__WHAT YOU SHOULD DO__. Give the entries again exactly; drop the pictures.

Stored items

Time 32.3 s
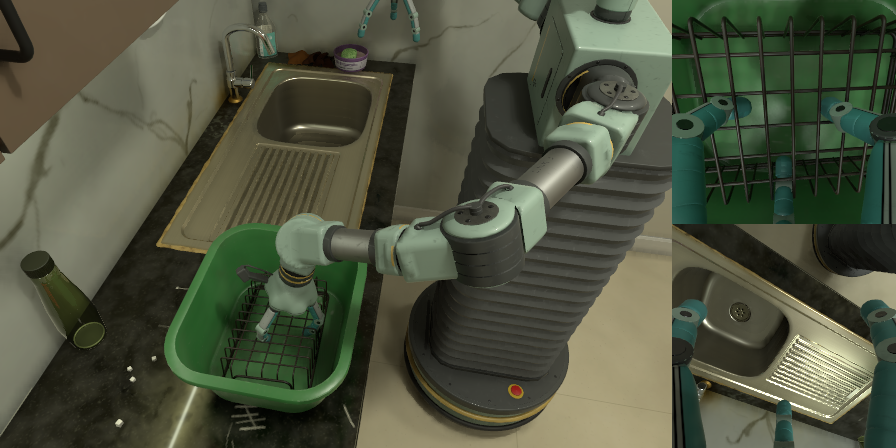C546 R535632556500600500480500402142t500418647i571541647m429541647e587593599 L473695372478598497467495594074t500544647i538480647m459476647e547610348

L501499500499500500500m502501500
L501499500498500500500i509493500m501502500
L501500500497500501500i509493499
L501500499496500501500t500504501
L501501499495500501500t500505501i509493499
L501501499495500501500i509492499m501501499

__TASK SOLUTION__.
Time 32.3 s
C546 R535632556500600500480500402142t500418647i571541647m429541647e587593599 L473695372478598497467495594074t500544647i538480647m459476647e547610348

L501499500499500500500m502501500
L501499500498500500500i509493500m501502500
L501500500497500501500i509493499
L501500499496500501500t500504501
L501501499495500501500t500505501i509493499
L501501499495500501500i509492499m501501499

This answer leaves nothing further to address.